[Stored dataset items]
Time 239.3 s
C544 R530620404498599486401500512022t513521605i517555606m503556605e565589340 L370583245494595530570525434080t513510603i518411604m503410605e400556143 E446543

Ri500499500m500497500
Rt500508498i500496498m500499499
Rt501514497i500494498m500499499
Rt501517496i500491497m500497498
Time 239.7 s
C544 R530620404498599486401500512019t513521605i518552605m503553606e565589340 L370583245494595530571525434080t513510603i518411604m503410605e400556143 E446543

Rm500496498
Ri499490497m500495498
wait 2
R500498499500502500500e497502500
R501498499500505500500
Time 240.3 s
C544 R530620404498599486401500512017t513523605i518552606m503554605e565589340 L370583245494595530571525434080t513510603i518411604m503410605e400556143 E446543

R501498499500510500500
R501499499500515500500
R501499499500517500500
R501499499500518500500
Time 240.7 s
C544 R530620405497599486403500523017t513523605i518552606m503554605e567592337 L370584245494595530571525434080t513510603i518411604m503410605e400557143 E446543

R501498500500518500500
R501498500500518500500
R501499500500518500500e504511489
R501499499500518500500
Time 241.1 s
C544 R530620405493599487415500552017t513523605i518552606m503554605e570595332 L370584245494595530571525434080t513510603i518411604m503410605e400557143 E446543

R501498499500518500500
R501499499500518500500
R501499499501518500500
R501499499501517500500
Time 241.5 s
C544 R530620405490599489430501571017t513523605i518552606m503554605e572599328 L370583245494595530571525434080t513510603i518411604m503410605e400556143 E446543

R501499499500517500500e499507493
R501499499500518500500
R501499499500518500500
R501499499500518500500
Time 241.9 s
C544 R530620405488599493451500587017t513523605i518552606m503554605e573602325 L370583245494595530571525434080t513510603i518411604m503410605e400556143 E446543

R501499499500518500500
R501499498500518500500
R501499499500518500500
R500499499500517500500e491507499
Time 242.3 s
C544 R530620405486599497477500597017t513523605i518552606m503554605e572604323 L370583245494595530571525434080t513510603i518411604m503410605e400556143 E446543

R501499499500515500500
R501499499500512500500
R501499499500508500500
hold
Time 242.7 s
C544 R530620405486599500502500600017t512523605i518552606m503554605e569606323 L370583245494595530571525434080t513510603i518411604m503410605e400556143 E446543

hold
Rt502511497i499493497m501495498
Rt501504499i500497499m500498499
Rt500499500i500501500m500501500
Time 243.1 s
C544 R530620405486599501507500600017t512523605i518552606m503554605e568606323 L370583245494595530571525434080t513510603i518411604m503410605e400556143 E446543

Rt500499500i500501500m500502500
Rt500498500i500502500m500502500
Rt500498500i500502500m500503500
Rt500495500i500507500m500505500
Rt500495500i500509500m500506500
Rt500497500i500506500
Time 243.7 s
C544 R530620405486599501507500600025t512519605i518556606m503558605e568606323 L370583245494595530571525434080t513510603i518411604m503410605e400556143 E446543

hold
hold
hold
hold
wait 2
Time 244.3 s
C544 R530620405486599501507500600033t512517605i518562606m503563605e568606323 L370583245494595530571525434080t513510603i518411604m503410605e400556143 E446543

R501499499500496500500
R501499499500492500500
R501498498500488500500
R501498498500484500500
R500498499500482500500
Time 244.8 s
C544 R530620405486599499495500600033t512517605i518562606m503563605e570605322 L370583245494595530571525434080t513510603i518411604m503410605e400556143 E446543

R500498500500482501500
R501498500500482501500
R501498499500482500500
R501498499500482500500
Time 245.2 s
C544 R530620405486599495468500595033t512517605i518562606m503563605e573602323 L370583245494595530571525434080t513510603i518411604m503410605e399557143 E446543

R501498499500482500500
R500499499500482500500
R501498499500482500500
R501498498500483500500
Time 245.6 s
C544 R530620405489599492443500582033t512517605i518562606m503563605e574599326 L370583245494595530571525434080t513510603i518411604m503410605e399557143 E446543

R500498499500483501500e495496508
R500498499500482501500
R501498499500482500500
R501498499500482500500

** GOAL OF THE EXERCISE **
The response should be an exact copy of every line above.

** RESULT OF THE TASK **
Time 239.3 s
C544 R530620404498599486401500512022t513521605i517555606m503556605e565589340 L370583245494595530570525434080t513510603i518411604m503410605e400556143 E446543

Ri500499500m500497500
Rt500508498i500496498m500499499
Rt501514497i500494498m500499499
Rt501517496i500491497m500497498
Time 239.7 s
C544 R530620404498599486401500512019t513521605i518552605m503553606e565589340 L370583245494595530571525434080t513510603i518411604m503410605e400556143 E446543

Rm500496498
Ri499490497m500495498
wait 2
R500498499500502500500e497502500
R501498499500505500500
Time 240.3 s
C544 R530620404498599486401500512017t513523605i518552606m503554605e565589340 L370583245494595530571525434080t513510603i518411604m503410605e400556143 E446543

R501498499500510500500
R501499499500515500500
R501499499500517500500
R501499499500518500500
Time 240.7 s
C544 R530620405497599486403500523017t513523605i518552606m503554605e567592337 L370584245494595530571525434080t513510603i518411604m503410605e400557143 E446543

R501498500500518500500
R501498500500518500500
R501499500500518500500e504511489
R501499499500518500500
Time 241.1 s
C544 R530620405493599487415500552017t513523605i518552606m503554605e570595332 L370584245494595530571525434080t513510603i518411604m503410605e400557143 E446543

R501498499500518500500
R501499499500518500500
R501499499501518500500
R501499499501517500500
Time 241.5 s
C544 R530620405490599489430501571017t513523605i518552606m503554605e572599328 L370583245494595530571525434080t513510603i518411604m503410605e400556143 E446543

R501499499500517500500e499507493
R501499499500518500500
R501499499500518500500
R501499499500518500500
Time 241.9 s
C544 R530620405488599493451500587017t513523605i518552606m503554605e573602325 L370583245494595530571525434080t513510603i518411604m503410605e400556143 E446543

R501499499500518500500
R501499498500518500500
R501499499500518500500
R500499499500517500500e491507499
Time 242.3 s
C544 R530620405486599497477500597017t513523605i518552606m503554605e572604323 L370583245494595530571525434080t513510603i518411604m503410605e400556143 E446543

R501499499500515500500
R501499499500512500500
R501499499500508500500
hold
Time 242.7 s
C544 R530620405486599500502500600017t512523605i518552606m503554605e569606323 L370583245494595530571525434080t513510603i518411604m503410605e400556143 E446543

hold
Rt502511497i499493497m501495498
Rt501504499i500497499m500498499
Rt500499500i500501500m500501500
Time 243.1 s
C544 R530620405486599501507500600017t512523605i518552606m503554605e568606323 L370583245494595530571525434080t513510603i518411604m503410605e400556143 E446543

Rt500499500i500501500m500502500
Rt500498500i500502500m500502500
Rt500498500i500502500m500503500
Rt500495500i500507500m500505500
Rt500495500i500509500m500506500
Rt500497500i500506500
Time 243.7 s
C544 R530620405486599501507500600025t512519605i518556606m503558605e568606323 L370583245494595530571525434080t513510603i518411604m503410605e400556143 E446543

hold
hold
hold
hold
wait 2
Time 244.3 s
C544 R530620405486599501507500600033t512517605i518562606m503563605e568606323 L370583245494595530571525434080t513510603i518411604m503410605e400556143 E446543

R501499499500496500500
R501499499500492500500
R501498498500488500500
R501498498500484500500
R500498499500482500500
Time 244.8 s
C544 R530620405486599499495500600033t512517605i518562606m503563605e570605322 L370583245494595530571525434080t513510603i518411604m503410605e400556143 E446543

R500498500500482501500
R501498500500482501500
R501498499500482500500
R501498499500482500500
Time 245.2 s
C544 R530620405486599495468500595033t512517605i518562606m503563605e573602323 L370583245494595530571525434080t513510603i518411604m503410605e399557143 E446543

R501498499500482500500
R500499499500482500500
R501498499500482500500
R501498498500483500500
Time 245.6 s
C544 R530620405489599492443500582033t512517605i518562606m503563605e574599326 L370583245494595530571525434080t513510603i518411604m503410605e399557143 E446543

R500498499500483501500e495496508
R500498499500482501500
R501498499500482500500
R501498499500482500500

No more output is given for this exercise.